Er habe die Kinder im Tod bei sich haben wollen, sagte der vermutliche Mörder seiner kleinen Kinder laut Tageszeitung Österreich vom 28.09.2021. Die gleiche Zeitung schrieb tags zuvor, das Mordmotiv wäre Hass auf die Kinder gewesen, da er an seiner biologischen Vaterschaft – es gibt auch eine soziale, und die muss sich jeder Elternteil erst erarbeiten! – zweifelte. Und: Sie seien ihm, der seine Miete nicht mehr zahlen konnte, „im Weg gestanden“. Seinen nachfolgenden Suizidversuch überlebte der Mann – ob er seine Tat laut den Zeitungsberichterstattungen angeblich angekündigt hatte, scheint mir erinnerlich, konnte aber keine Quelle der Nachricht mehr finden.
Wenn jemand versucht, Kinder oder andere Nahestehende mit in den Tod zu nehmen, wird oft von „erweitertem Suizid“ gesprochen. Damit wird aber die Wut und der Hass vernebelt, die für die Kraft zum Töten eines Menschen erforderlich sind und mit der Hoffnungslosigkeit und Verzweiflung des Schrittes zur Selbsttötung vermischt – quasi als Entschuldigung. Drei Kinder – siebenjährige Zwillinge und einen Vierjährigen – zu Tode zu bringen, schreibt die Tageszeitung Österreich, bewirke einen längeren Todeskampf und brauche mindestens eine halbe Stunde.

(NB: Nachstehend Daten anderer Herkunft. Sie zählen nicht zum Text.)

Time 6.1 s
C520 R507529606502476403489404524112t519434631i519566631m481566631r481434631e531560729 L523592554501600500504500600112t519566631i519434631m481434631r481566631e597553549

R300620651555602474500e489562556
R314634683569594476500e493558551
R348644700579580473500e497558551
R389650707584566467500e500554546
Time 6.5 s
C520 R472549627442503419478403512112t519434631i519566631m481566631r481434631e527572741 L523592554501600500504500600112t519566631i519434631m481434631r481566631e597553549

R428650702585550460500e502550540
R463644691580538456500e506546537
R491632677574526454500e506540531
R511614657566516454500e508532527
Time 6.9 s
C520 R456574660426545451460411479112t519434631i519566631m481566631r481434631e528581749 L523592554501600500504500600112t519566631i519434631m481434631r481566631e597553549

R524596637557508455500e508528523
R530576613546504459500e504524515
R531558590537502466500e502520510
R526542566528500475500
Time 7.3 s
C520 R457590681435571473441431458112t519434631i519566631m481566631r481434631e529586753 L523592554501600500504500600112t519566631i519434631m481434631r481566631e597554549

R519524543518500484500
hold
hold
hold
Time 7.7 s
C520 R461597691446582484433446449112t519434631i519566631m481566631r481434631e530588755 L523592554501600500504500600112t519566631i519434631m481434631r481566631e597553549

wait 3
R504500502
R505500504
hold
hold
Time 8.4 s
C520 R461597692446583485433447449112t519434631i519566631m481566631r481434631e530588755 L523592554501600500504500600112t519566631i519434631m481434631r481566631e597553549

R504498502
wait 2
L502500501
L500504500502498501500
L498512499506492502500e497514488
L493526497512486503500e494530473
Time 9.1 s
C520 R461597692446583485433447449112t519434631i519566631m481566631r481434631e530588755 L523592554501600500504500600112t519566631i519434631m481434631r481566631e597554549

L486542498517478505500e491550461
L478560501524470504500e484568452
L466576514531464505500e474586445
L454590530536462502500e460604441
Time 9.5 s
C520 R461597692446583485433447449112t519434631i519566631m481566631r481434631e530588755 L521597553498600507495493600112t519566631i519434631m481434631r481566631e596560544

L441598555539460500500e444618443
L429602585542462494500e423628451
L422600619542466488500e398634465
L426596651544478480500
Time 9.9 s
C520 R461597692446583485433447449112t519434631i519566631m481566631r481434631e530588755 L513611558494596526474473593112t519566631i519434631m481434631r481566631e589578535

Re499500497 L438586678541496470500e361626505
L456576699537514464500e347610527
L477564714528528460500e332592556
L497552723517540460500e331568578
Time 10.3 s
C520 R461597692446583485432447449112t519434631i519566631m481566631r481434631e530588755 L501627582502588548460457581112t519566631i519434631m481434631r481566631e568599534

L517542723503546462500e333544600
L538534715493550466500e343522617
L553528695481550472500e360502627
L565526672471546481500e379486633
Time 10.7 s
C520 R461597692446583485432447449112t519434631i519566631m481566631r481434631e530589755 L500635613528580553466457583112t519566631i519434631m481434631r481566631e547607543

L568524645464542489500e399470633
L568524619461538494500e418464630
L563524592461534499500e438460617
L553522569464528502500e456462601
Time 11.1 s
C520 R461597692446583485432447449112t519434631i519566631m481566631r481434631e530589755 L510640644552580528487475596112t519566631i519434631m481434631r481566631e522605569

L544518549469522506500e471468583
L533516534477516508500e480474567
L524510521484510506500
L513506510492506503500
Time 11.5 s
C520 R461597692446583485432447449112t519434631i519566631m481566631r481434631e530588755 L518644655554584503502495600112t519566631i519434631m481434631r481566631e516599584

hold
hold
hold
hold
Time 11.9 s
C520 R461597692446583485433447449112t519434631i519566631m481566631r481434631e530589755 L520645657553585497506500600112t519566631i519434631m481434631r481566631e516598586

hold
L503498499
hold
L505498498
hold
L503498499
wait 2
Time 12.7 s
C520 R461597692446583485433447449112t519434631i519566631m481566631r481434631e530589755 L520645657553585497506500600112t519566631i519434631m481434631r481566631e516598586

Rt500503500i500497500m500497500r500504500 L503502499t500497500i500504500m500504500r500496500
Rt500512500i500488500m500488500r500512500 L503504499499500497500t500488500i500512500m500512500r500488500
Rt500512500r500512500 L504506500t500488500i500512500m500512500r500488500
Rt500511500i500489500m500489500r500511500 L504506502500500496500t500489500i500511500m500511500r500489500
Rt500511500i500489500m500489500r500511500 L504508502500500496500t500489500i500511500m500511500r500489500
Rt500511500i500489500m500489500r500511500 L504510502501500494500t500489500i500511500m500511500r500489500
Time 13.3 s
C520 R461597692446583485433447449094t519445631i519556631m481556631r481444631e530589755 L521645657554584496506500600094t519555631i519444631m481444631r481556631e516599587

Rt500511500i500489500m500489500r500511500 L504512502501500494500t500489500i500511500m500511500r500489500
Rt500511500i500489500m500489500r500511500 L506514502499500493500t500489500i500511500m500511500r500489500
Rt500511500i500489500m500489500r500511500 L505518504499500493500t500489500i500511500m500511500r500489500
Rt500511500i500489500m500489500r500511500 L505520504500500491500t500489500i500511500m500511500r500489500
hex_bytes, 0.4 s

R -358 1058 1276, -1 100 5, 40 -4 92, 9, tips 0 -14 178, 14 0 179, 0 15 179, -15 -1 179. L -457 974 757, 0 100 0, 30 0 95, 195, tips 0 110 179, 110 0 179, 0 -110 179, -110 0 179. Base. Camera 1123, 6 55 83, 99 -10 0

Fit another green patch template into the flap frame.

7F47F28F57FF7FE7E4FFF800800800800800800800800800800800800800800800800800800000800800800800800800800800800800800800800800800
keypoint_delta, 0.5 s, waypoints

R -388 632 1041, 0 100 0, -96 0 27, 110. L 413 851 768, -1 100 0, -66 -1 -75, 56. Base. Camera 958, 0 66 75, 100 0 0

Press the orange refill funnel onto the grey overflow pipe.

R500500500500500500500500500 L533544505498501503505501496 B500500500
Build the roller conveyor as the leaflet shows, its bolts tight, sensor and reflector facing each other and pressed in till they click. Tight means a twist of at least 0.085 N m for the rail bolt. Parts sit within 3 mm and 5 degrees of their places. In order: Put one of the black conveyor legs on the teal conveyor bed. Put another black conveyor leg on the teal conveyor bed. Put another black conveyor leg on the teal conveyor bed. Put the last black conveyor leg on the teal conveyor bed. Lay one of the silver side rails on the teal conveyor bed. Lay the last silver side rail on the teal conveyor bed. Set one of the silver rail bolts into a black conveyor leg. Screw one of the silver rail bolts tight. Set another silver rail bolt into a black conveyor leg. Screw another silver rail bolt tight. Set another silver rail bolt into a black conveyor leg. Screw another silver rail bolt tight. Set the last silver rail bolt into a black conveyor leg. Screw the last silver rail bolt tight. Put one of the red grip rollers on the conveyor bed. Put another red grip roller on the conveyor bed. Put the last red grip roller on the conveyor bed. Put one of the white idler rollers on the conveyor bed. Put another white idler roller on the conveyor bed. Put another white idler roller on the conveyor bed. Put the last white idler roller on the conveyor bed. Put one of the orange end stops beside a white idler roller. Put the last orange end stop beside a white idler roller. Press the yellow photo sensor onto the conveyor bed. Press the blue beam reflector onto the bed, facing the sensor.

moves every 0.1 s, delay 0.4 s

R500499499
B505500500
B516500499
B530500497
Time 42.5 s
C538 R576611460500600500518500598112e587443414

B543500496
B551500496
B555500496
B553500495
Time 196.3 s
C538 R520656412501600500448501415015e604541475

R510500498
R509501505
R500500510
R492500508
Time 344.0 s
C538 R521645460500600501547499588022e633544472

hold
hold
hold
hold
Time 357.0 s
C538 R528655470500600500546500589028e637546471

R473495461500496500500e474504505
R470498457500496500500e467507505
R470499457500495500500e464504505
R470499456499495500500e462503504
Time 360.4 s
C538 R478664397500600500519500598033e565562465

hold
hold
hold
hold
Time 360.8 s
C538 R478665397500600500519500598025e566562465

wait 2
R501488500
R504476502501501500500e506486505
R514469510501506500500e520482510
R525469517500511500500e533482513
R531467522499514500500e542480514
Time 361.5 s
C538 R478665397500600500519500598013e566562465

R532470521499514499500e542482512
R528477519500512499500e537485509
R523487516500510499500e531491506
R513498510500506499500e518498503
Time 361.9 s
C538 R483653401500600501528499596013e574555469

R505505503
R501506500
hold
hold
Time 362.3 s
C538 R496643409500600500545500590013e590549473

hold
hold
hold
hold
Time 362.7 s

Ich ergänze: und Kaltblütigkeit.
Es braucht dringend ein neues Wort, das das Hauptmotiv solcher Vernichtungsaktionen umschreibt. Ich schlage „Rachetötung“ vor. Denn wie Hans-Ulrich Krause in seinem Buch „Kinderspiel mit dem Tod“ aufgezeigt hat, wird aus Rache an denjenigen, die einen nicht achten, nicht lieben, einem nicht beistehen, genau dasjenige vernichtet, was ihnen offensichtlich mehr bedeutet – oft das Auto, ein Haustier oder sogar die gemeinsamen Kinder.
Üblicherweise gehen solchen Untaten – ich vermeide das Wort Verzweiflungstaten, denn das fällt bereits unter die nachträgliche juristische Rechtfertigung – tagelange Stimmungsschwankungen und Grübeleien voraus – und genau diese „Gewitterstimmung im Kopf“ müsste sofort in eine Beratungsstelle führen (wo man üblicherweise auch anonym bleiben kann). Wenn es plötzlich aus dem Körper zu eitern beginnt, sucht man ja auch schleunigst einen Arzt oder eine Ärztin auf – und genau so sollte es bei „Seeleneiter“ geschehen.
Deswegen fordere ich unentwegt, dass zum Thema mentale Gesundheit bereits im Schulunterricht Wissen vermittelt werden muss: Wann und wo wird im „state of the art“ der aktuellen Wissenschaft, d. h. kunstgerecht über die aktuelle Krise hinweggeholfen.
Seelengift – erkennbar an Zwangsgedanken oder Empfindungen „wie wenn man platzen würde“ – muss „aus-gedrückt“ werden. Dazu helfen alle Formen von Kunst (inklusive der Poesie der „heiligen Schriften“), oft auch „die Natur“ (Waldtherapie!) oder „heilige Räume“ – aber auch bloßes Reden.